Activision Blizzard (ATVI), which owns the “Call of Duty,” “World of Warcraft” and “Overwatch” franchises, isn’t the only gaming company that has struggled to keep up with the surging interest in free multiplayer games, including Fortnite. But it has been hit harder than competitors Electronic Arts and Take-Two Interactive.

EA (EA) reported poor results last week that caused the stock to plunge 16% at one point. But shares have surged in the past few days thanks to the strong debut of Apex Legends, a free game that is similar to Fortnite. EA (EA)’s stock is now up more than 30% this year.

Take-Two Interactive (TTWO) also disappointed investors with a weak outlook, but that company still had a big hit during the holidays with its latest Red Dead Redemption game.

Activision Blizzard, meanwhile, hasn’t given its shareholders much good news lately.

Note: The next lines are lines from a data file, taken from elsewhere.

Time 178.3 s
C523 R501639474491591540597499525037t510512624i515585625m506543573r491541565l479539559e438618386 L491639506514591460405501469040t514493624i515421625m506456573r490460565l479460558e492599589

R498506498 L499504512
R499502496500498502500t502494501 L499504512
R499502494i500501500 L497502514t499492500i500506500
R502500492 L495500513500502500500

The company announced earlier this year that it was ending its relationship with the developer behind the successful “Destiny” game franchise. That news caused the stock to fall 9%.

“This industry is very hit driven, perhaps more than ever, and the hits are harder and harder to come by,” said Scott Kessler, an analyst with CFRA. “Activision doesn’t seem to have a big game right now.”

Kessler added that some of the company’s biggest investments may also be backfiring. Activision Blizzard acquired King Digital, the maker of Candy Crush Saga, for nearly $6 billion in 2016. But that game’s popularity has waned in recent years.

The company also lost some high profile executives this year, including former chief financial officer Spencer Neumann. He joined Netflix (NFLX) as its CFO in early January.

Just a few days later, the CFO of Activision’s Blizzard Entertainment subsidiary, Amrita Ahuja, left to become the CFO of Square (SQ), the mobile payments company. Blizzard co-founder Michael Morhaime is also leaving Activision in April.

The Activision Blizzard reorganization was announced in conjunction with the company’s latest earnings. Activision Blizzard’s sales and profit rose in the fourth quarter, but the company issued sales and earnings guidance for the first quarter that was below estimates. Wall Street analysts are also expecting a slight drop in earnings and revenue this year.

Activision Blizzard’s stock was up about 1% after hours Tuesday. Shares are down more than 10% this year.